Die EU hat seit der Annexion der ukrainischen Halbinsel Krim durch Russland 2014 umfassende Sanktionen gegen Moskau verhängt. Wegen Nawalnys Festnahme und Verhaftung beschloss die EU Anfang März Einreise- und Vermögenssperren gegen vier leitende Vertreter des russischen Justiz- und Strafverfolgungssystems.

Nawalny hatte im vergangenen August einen Anschlag mit dem Nervenkampfstoff Nowitschok überlebt, für den er den Kreml verantwortlich macht. Er wurde danach nach Deutschland geflogen und in der Berliner Charité behandelt. Nach seiner Rückkehr nach Russland im Januar wurde er festgenommen und zu Haft in einem Straflager verurteilt.

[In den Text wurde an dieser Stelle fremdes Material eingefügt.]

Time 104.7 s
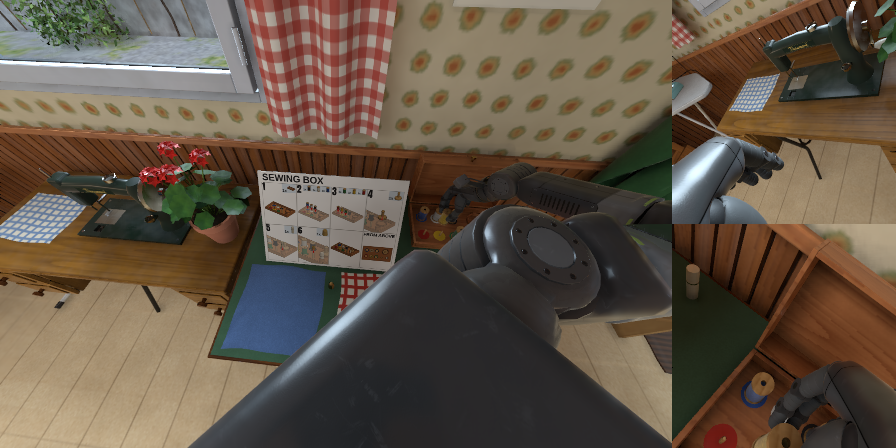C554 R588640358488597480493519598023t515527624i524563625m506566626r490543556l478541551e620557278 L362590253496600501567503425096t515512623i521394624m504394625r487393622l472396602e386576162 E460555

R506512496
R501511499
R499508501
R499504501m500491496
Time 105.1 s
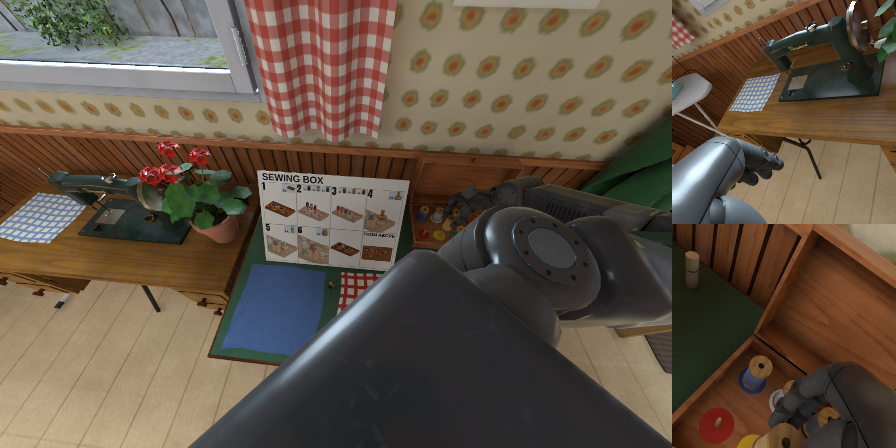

Beraten wollen die EU-Außenminister auch über die tschechischen Vorwürfe gegen russische Geheimdienstvertreter. Tschechien hatte deshalb am Samstag 18 russische Diplomaten ausgewiesen, Moskau reagierte seinerseits mit der Ausweisung von 20 tschechischen Vertretern. Prag wirft Moskau eine Verwicklung in die Explosion eines tschechischen Munitionslagers im Jahr 2014 vor.